Crypto has a relentless tendency to push intermediary margins to 0. Important to remember that this is a feature, not a bug.

Crypto’s main contribution to business model innovation is a mathematically provable way of avoiding double spending, maintained on a decentralized ledger. What this implies for business models is that any sectors that rely on intermediation will face new competition from smart contracts that can essentially perform their role transparently and without human intervention.

On a centralized web platform, the intermediary, or network administrator, owns the customer relationships and transaction history. These platforms race up the adoption curve until they plateau and value accretion becomes zero-sum. To continue growing or more accurately accruing value, they need to turn to extracting and monetizing their users. A search engine could, for instance, start tracking its users in an endlessly escalating arms race against privacy. A retail bank checking account, for example, could charge a quarterly fee. What for? Exactly.

However, in decentralized platforms, ownership is distributed among users, so there is no investor pressure to monetize user interactions. In fact, the most successful platforms will be those that either allow their users to own the marketplace completely or those that maximize value accretion from the platform to all of their users.

The best way of avoiding a buzzword trap is to evaluate businesses with a crypto claim through this disintermediation lens. Disintermediation makes scaling much easier, quicker and cheaper. You can reach far more people for far less with a smart contract than with data centers. However, it also has a relentless tendency to push intermediary margins to 0. Important to remember that this is a feature, not a bug. Some businesses have no business being a business (thank grammarly). For tokens in sectors that are attacking these legacy businesses, the only value creation possible is if residual profits are left over from some variety of scale through, for example, network effects, that allow temporary above-average profits. These network effects will have next to no stickiness, and large platforms can win and lose existential levels of share in a matter of hours.
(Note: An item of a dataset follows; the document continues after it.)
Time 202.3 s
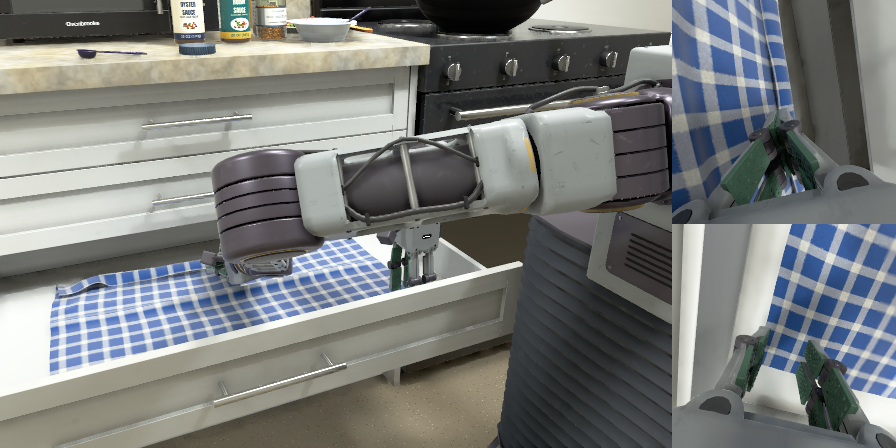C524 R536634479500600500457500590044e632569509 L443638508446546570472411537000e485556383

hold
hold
Concretely: a fiat-backed stablecoin could be a replacement for a retail bank checking account. There is no good reason why this commodity business should be charging anything at all from its users. There are many good reasons why this product should probably be public infrastructure rather than private business. Therefore, an attacking stablecoin project needs to be ready to exist at the scale of millions as much as it could at the scale of trillions. Circle and USDC is not it. The winning model probably looks more like a robot managing fiat backing at one or many custodians. The ‘token’ for this project, in time, likely shouldn’t exist at all. Done well, the project should make use of enough legal and code constructs to become uninterruptible over time. Ideally, it would be uncensorable and un-upgradable.

Thank you for coming to my TED talk.